Anche l’Italia lavora a un piano per gli ospedali in caso di attacco militare
Il conflitto Ucraina-Russia e i sussulti che si propagano – l’ultimo i droni abbattuti in Polonia – fino a un possibile allargamento all’intera Europa delle ostilità militari con un coinvolgimento della Nato, hanno cominciato a mettere in allarme i Paesi europei anche sul fronte della preparazione della rete ospedaliera nel caso dello scenario peggiore o cioè quello di un attacco militare. Francia e Germania hanno già iniziato a mettere a punto le loro strategie nell’accogliere i soldati feriti. Ma anche l’Italia ha iniziato a muovere i primi passi: è stato istituito un tavolo tecnico al ministero della Salute che si è già riunito un paio di volte e sono cominciate le prime interlocuzioni per una “strategia sulla resilienza in campo sanitario” in caso di attivazione del Trattato della Nato che si base su tre fasi che va dall’arrivo delle truppe al rientro dei feriti.
Le iniziative di Francia e Germania per la rete ospedaliera
Come detto nelle settimane scorse Francia e la Germania hanno avviato una strategia sulla preparazione delle rete ospedaliera nell’accogliere soldati feriti.
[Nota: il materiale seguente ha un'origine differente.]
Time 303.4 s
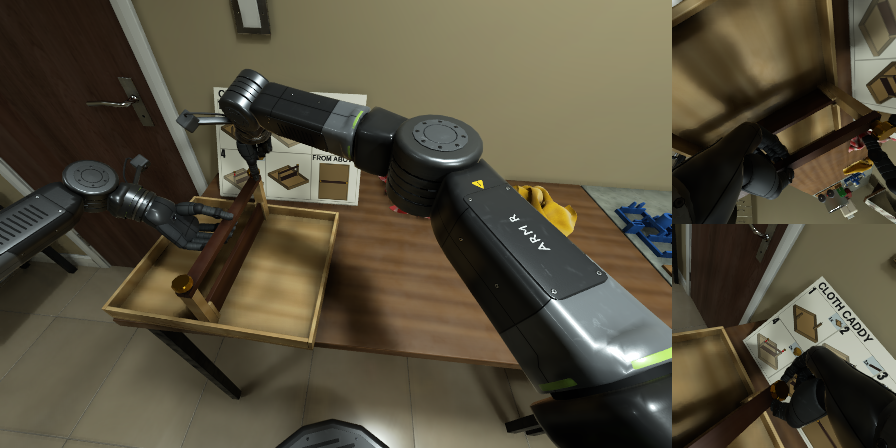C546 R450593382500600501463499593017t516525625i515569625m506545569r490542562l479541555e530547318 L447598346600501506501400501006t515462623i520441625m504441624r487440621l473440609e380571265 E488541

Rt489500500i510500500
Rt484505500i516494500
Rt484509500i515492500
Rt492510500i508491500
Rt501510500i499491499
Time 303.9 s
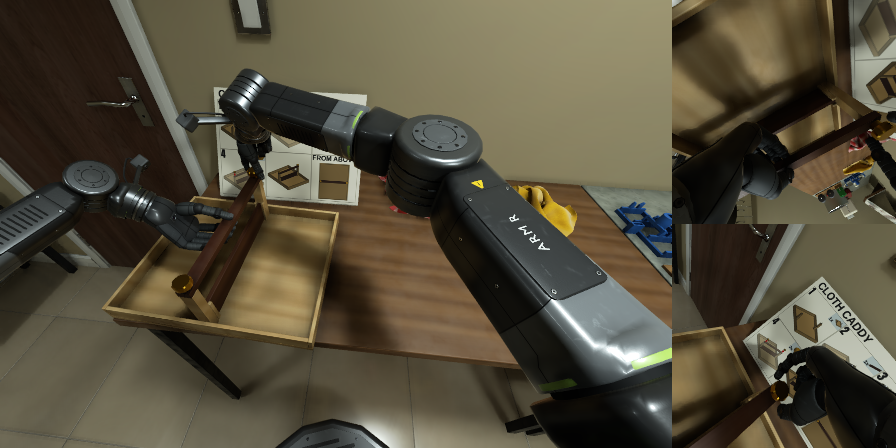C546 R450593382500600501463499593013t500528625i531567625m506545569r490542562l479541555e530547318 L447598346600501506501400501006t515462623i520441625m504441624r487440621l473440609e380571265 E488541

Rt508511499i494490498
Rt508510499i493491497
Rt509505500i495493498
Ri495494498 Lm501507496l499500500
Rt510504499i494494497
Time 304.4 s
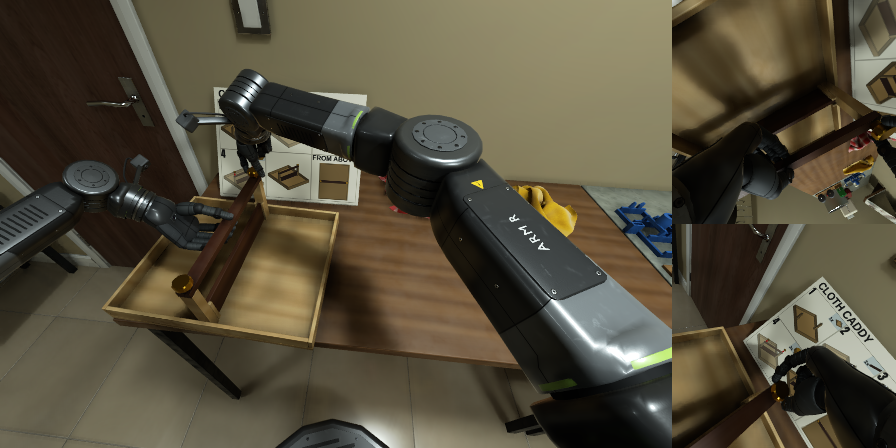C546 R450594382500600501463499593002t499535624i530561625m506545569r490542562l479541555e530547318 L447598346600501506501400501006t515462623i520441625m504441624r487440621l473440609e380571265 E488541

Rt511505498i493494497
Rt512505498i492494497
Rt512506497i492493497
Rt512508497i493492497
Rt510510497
Una circolare del ministero della Salute francese ha comunicato alle agenzie regionali della sanità sul territorio di preparare l’installazione, in caso di necessità, di strutture sanitarie in collaborazione con il ministero della Difesa, affinché – viene riportato dal settimanale Le Canard Enchainé – gli ospedali civili possano prepararsi a un eventuale afflusso importante di militari feriti. In Germania è stato presentato un piano con lo stesso scopo: preparare gli ospedali all’eventualità di un conflitto su larga scala in Europa. In Germania è stato presentato un piano con lo stesso scopo: preparare gli ospedali all’eventualità di un conflitto su larga scala in Europa. E in Italia? Su questo fronte c’è una regia tra Palazzo Chigi (in particolare il sottosegretario Alfredo Mantovano) e il ministero della Difesa. Ma sul fronte sanitario è già in campo anche il ministero della Salute che con un apposito decreto di aprile scorso ha istituito presso l’ufficio di gabinetto un Tavolo permanente in materia di resilienza di soggetti critici composto di dieci membri che si è riunito una prima volta a inizio giugno e poi una decina di giorni fa.
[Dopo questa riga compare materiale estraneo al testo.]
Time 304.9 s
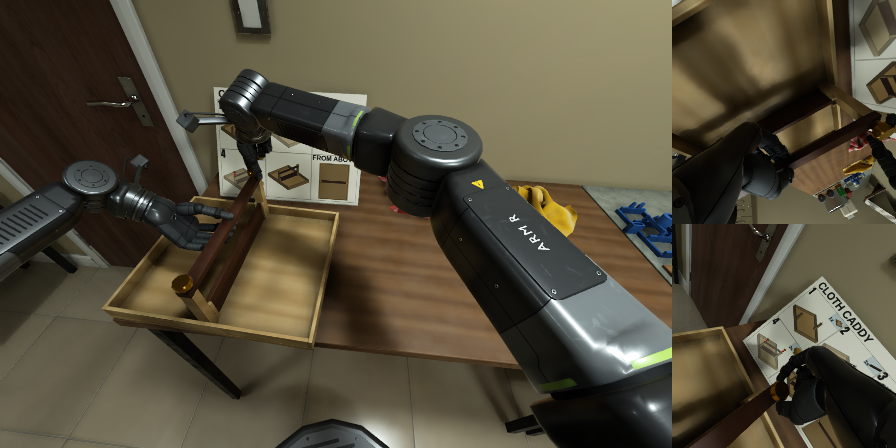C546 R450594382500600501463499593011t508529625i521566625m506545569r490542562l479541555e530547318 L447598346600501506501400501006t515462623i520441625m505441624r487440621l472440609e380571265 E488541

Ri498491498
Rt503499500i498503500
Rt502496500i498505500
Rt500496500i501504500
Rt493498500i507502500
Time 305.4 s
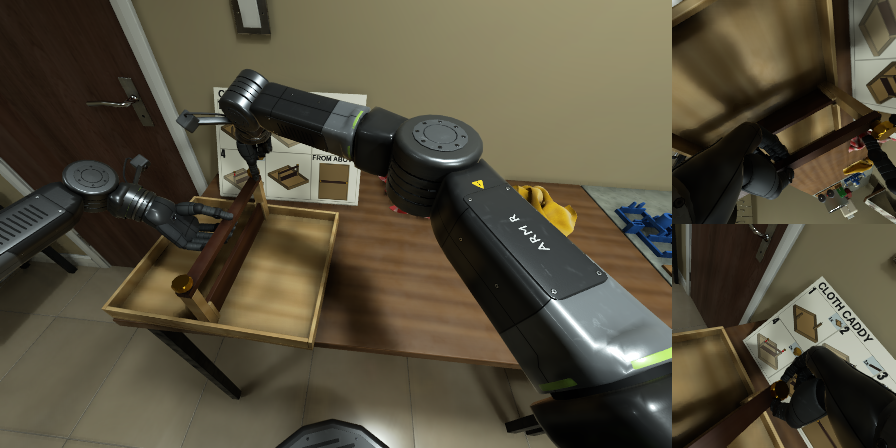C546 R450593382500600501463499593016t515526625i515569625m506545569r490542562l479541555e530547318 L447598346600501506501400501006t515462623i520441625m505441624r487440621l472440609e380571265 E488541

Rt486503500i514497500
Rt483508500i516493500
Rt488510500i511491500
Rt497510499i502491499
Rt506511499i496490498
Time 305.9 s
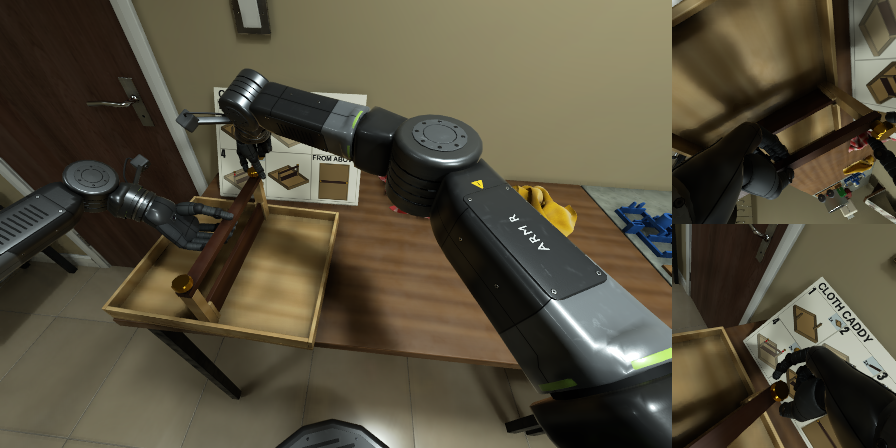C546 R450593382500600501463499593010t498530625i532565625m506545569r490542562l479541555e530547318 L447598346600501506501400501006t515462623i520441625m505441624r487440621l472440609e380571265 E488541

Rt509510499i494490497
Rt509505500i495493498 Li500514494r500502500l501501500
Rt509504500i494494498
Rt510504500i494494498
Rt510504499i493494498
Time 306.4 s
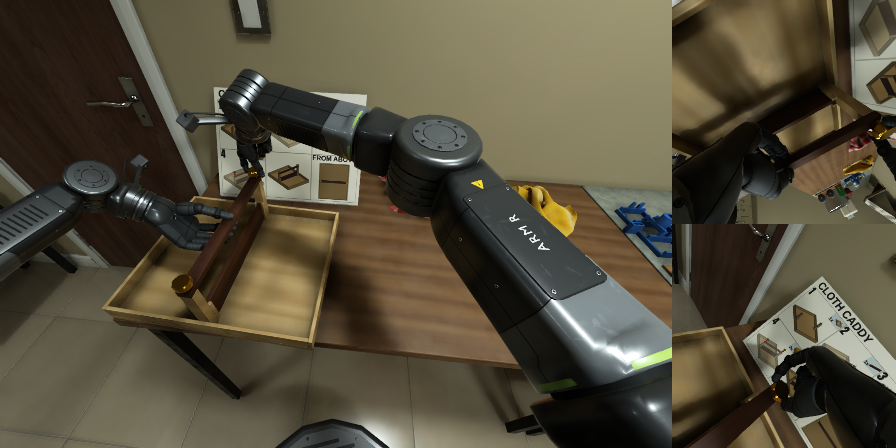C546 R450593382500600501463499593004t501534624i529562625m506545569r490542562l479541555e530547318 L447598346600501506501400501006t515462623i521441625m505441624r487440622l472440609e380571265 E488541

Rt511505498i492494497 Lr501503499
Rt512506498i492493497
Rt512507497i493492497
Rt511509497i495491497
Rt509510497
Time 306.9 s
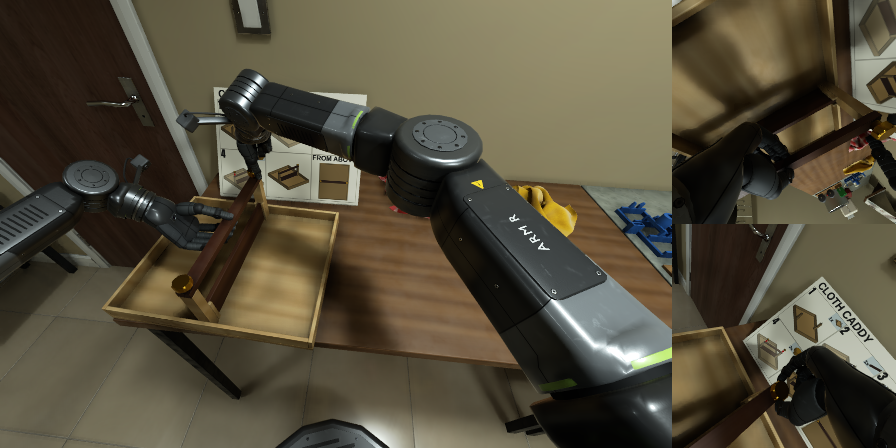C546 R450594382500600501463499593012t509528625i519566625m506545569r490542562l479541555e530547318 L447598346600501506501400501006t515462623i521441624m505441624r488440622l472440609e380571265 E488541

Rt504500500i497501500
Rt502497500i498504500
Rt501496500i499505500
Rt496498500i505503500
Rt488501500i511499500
Il tavolo al ministero della Salute e la strategia d resilienza
Il decreto (che attua il Dlgs 134/2024 a sua volta in attuazione di una direttiva europea) prevede che tra i compiti del Tavolo tecnico ci sia anche quello di “definire una strategia sulla resilienza in campo sanitario che stabilisca ruoli e responsabilità dell’insieme degli organi, istituzioni ed enti coinvolti nella predisposizione di piani e misure di preparedeness & response per la gestione di emergenze sanitarie su vasta scala”. Il decreto fa anche due esempi concreti e cioè eventi C.R.B.N. (Chimici, radiologici, biologici e nucleari)” o anche – è il caso che più si lega all’attualità – “scenari di crisi come ad esempio in caso di attivazione degli articoli 3 e 5 del Patto Atlantico”. Il primo in particolare impegna i Paesi della Nato a sviluppare le loro capacità di resistere a un attacco armato attraverso lo sviluppo delle proprie risorse e la reciproca assistenza, mantenendo così una continua e effettiva autodifesa. Mentre l’articolo 5 è la chiave del sistema di difesa collettiva e stabilisce che un attacco armato contro uno o più Paesi dell’Alleanza in Europa o Nord America è considerato un attacco contro tutti, portando all’assistenza reciproca, anche con l’uso della forza, per ripristinare la sicurezza.
Il possibile scenario in tre fasi
Tra le finalità di questo tavolo costituito al ministero della Salute c’è anche quella di “rafforzare la collaborazione civile-militare in campo sanitario” a esempio “promuovendo percorsi formativi comuni ed esercitazioni congiunte o definendo piani operativi e linee guida condivise per la gestione della catena di comando durante eventi catastrofici”, avverte ancora il testo del decreto istitutivo. In questo senso dalle prime riunioni è emerso come la Nato richieda specifici requisiti per l’assistenza sanitaria nei Paesi membri (chiamati “Minimum operational requirements”) che gli ospedali italiani sono sicuramente in grado di assicurare. Inoltre si è cominciato a discutere di un ipotetico scenario di “host nation support” con mobilità militare in tre fasi: dalla preparazione per l’arrivo delle truppe, alla mobilità all’interno del Paese fino appunto alla partecipazione a fasi attive di combattimento all’estero con il possibile rientro di feriti. Su questi primi elementi potrebbe essere costruito il piano italiano da attivare nella nostra rete ospedaliera in caso appunto si verificasse lo scenario limite di un conflitto militare.